First, select which application template you wish to use, either Data Pipeline or ETL Real-time.

Then, click Template Gallery to bring up a dialog that shows the available templates. Click on the one you'd like to start with, and it will open, allowing you to begin customizing it to your requirements.

These are the available templates:

  • Data Pipeline
    • Model Trainer: Train model using Naive Bayes classifier
    • Event Classifier: Classify events into spam or non-spam using a Naive Bayes model
    • Log Data Aggregator: Aggregate log data by grouping IP and HTTP Status
  • ETL Real-time
    • Kafka to HBase: Ingests in real time from Kafka into an HBase table
    • Kafka to Stream: Ingests in real time from Kafka into a stream
    • Kafka to OLAP Cube: Generate an OLAP Cube in real time from Kafka
    • Twitter to HBase: Ingest real-time Twitter Stream into an HBase table
    • Twitter to Stream: Ingest real-time Twitter Stream into a stream
    • Amazon SQS to HBase: Real-time updates from Amazon Simple Queue Service into an HBase table
  • ETL Batch (deprecated as of CDAP 3.5.0; use Data Pipeline instead)
    • Stream to HBase: Periodically ingest from a stream into an HBase table

πŸ”—Cloning

Any existing pipeline that has been published, can be cloned. This creates an in-memory copy of the pipeline with the same name and opens it within the CDAP Studio.

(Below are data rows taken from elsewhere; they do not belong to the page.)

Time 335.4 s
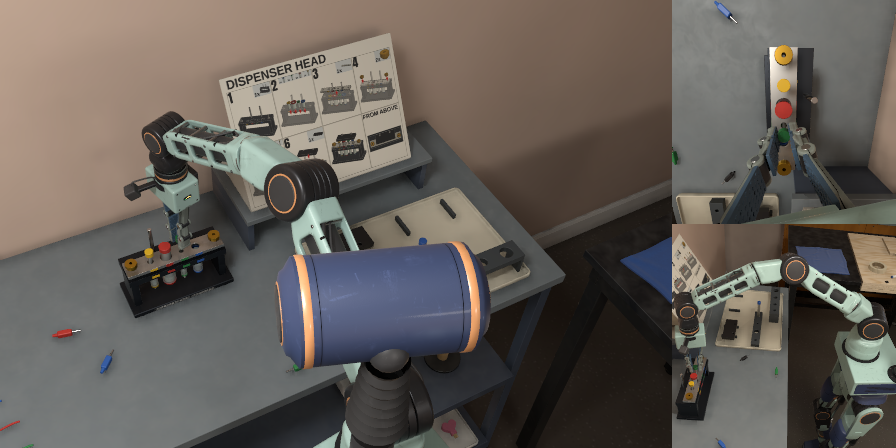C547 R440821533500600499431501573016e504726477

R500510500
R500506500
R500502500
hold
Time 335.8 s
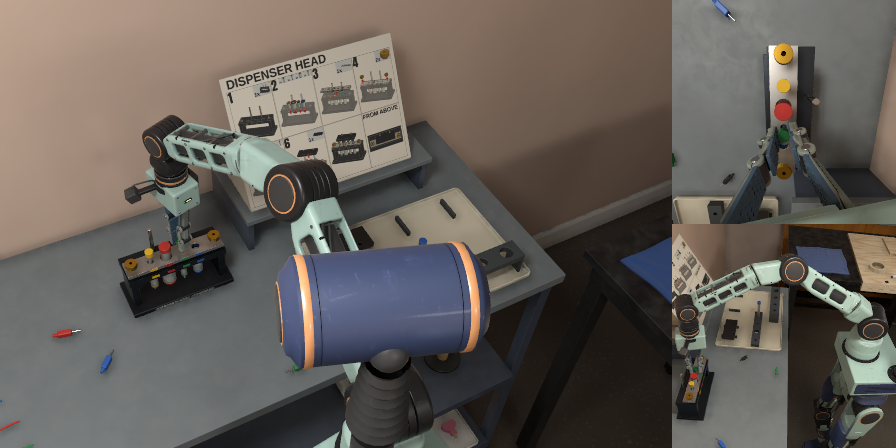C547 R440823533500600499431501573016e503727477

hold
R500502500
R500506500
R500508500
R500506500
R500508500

At this point, you can rename the pipeline to a unique name and then either save it as a draft or publish it as a new pipeline. As you cannot save over an existing pipeline, all new pipelines need a unique name; a common practice is to increment the names, from Demo-1 to Demo-2 with each new clone.

πŸ”—Exporting

There are two ways you can export a pipeline configuration file:

  1. From within the CDAP Studio; and
  2. From within a CDAP pipeline configuration page.
  1. From within the CDAP Studio, you can export a pipeline configuration JSON file using the Export... button:

    ../_images/cdap-pipelines-gs-1-5-buttons.png

    CDAP Studio: Button labels, upper-right toolbar

    Clicking the "Export..." button will bring up the export dialog:

    ../_images/cdap-studio-export.png

    CDAP Studio: Export dialog, with display of configuration file

    There are two similar actions you take. If you copy the text in the dialog and then paste it into a text editor, you will have a JSON file that is the configuration of the pipeline, but without the CDAP Studio UI information, such as the icon locations.

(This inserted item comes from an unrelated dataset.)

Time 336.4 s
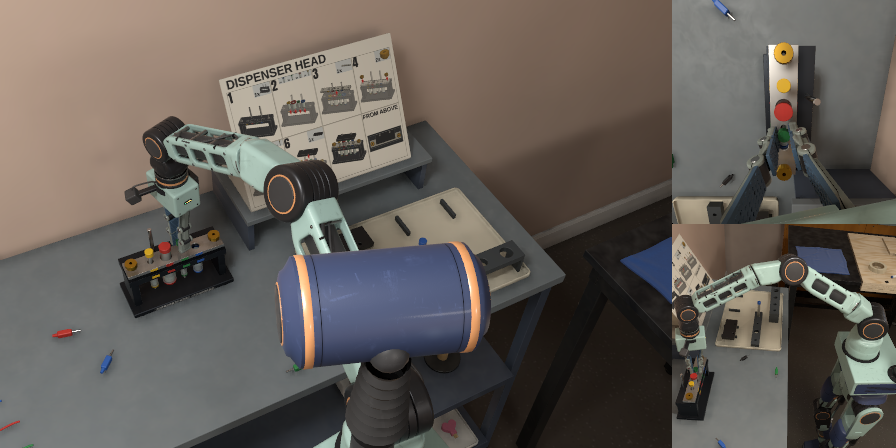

    If you use the "Export" button, it will prompt for a file location before saving a complete file with all the information required to recreate the pipeline in the CDAP Application Studio, including details such as icon location. Otherwise, the two exports are similar. The UI information is added in the "__ui__" object in the JSON configuration file.

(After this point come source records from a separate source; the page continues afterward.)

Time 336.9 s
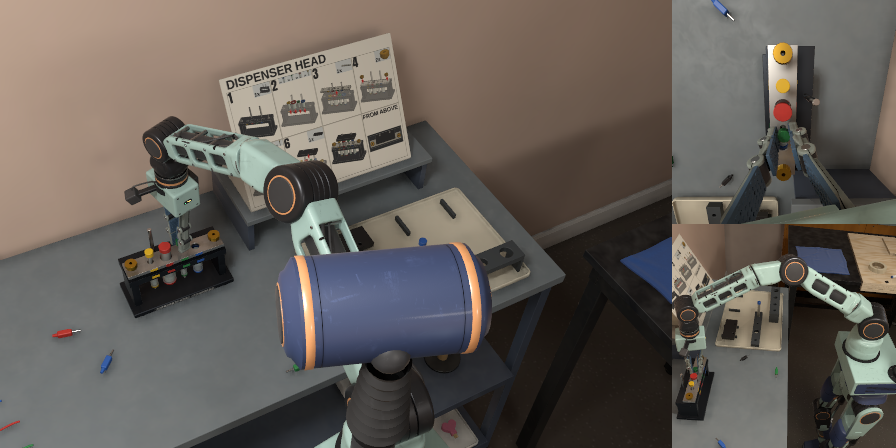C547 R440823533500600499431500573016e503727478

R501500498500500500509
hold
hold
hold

  2. From within a CDAP pipeline configuration page, there is an Export button:

    ../_images/cdap-pipelines-detail-configuration.png

    CDAP Pipelines: Configuration page, pipeline detail, showing Export button on right

    Similar to exporting from with the CDAP Studio, exporting using the button will produce a configuration with UI information, and copying the configuration visible in the lower portion of the page will produce a configuration that does not include the "__ui__" object in the JSON.

Files created by exporting can be edited in a text editor and then imported to create new pipelines.

πŸ”—Importing

From within the CDAP Studio, you can import a pipeline configuration JSON file to create a new pipeline using the Import Pipeline button:

../_images/cdap-pipelines-gs-1-5-buttons.png

CDAP Studio: Button labels, upper-right toolbar

As determined by the configuration file, the application template will be set appropriately, and may change from the current one.

A valid configuration file that meets the CDAP pipeline configuration file specification is required. It may be created from an existing pipeline by exporting its configuration file.